Mindfulness is a skill that can be learned, cultivated and practiced using specific tools and meditation techniques, some of which are over five thousand years old. These techniques have been refined and developed over time and now only require a few minutes to master. Mindfulness is a state of active, open attention on the present moment with flexibility, openness and curiosity. It is not a thinking process but an awareness process whereby a person observes their thoughts and feelings from a distance, without judgment and without being “caught up” in them.

It can be used to ‘wake up’, reconnect with oneself, appreciate the fullness of each moment and increase life satisfaction. It gives insight into your thoughts and emotions and helps you gain clarity to make wise life choices. The benefits include improved self-knowledge, self-awareness and emotional self-regulation which enable us to develop a clear understanding about how we feel, think and react. We can use it to connect deeply and intimately with the people we care about, including ourselves, along with consciously influencing our own behavior and increasing the range of responses we may have to the world we live in.

Online Services

Counselling, coaching and therapy within reach

One of the aims of Mindful Psychology is to be as flexible as possible through offering online sessions. Online services are more affordable than traditional face-to-face sessions, making counseling and coaching accessible to people living in remote areas along with providing a more confidential service for those living in small communities. For busy people, online sessions enable you to access a service at a time that is convenient to you. Online counseling and coaching options are useful for those with childcare commitments and can be very helpful for anyone with difficulty travelling to an appointment. In short, online services are flexible, easily accessible and cost-effective.

Using online services is easy. Simply follow these three steps:

  • In the fees section choose the type of consultation in between all the modalities which suits your personal situation (e-mail, chat, Skype or phone call). If you have doubts about the best option, please read the different methods below or contact us for help.

  • Click on “Book now” and make the payment via PayPal (with your credit or debit card, a PayPal account is not necessary) or via bank transfer (simply transfer the price of your selected consultation).

  • After payment is received we will confirm by email and arrange the first appointment.

Online support and counselling can involve e- mail, chat, Skype, telephone or a combination of methods.

Therapy and coaching via phone call or Skype video call

Skype is a free and great platform for internet counselling and therapy sessions as it combines the intimate and confidential atmosphere of the psychologists’ practice with the convenience of logging on to a video call from the comfort of your own home or any place convenient for you. All Skype sessions are encrypted to ensure privacy and allow the psychologist and the client to develop the trust necessary to discuss personal matters. Skype therapy offers the facility to communicate in real-time from anywhere in the world and provides access to clients with limited mobility and busy schedules.

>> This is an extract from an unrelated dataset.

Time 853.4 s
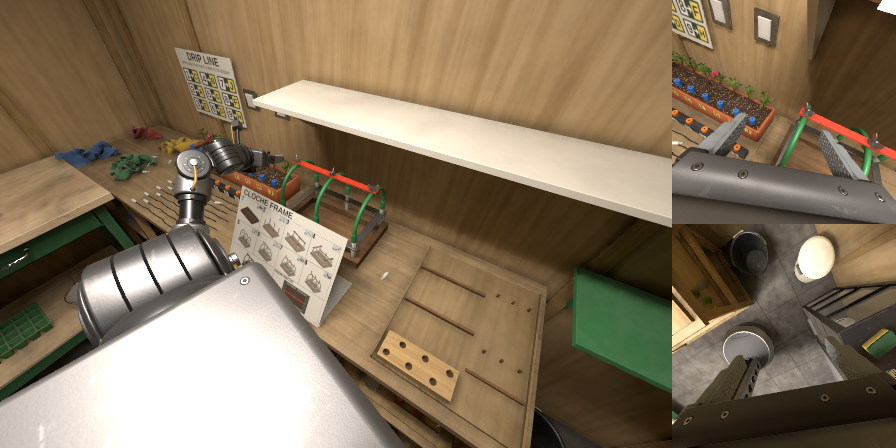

Therapy and coaching via written chat

This service is ideal for people who find it easier to express themselves clearly in writing and/or some who may have become temporarily isolated and are not, for the moment, at a stage where they can easily engage directly with others at an intimate level. It offers clients the comfort and anonymity of online counseling with the immediacy of face-to-face counseling in a secure and confidential manner.

Therapy and coaching via email

The purpose of this service is to provide an opportunity for professional advice involving a specific query or problem.

The benefit of using the email service is that you are free to take your time and reflect on your own writing. Another advantage is that you are able to save your own copies of the emails.

With this method, it is important to explain and describe the reason for seeking consultation in a clear, detailed and extensive manner as it will ensure that feedback and guidance is tailored to your specific needs and requirements.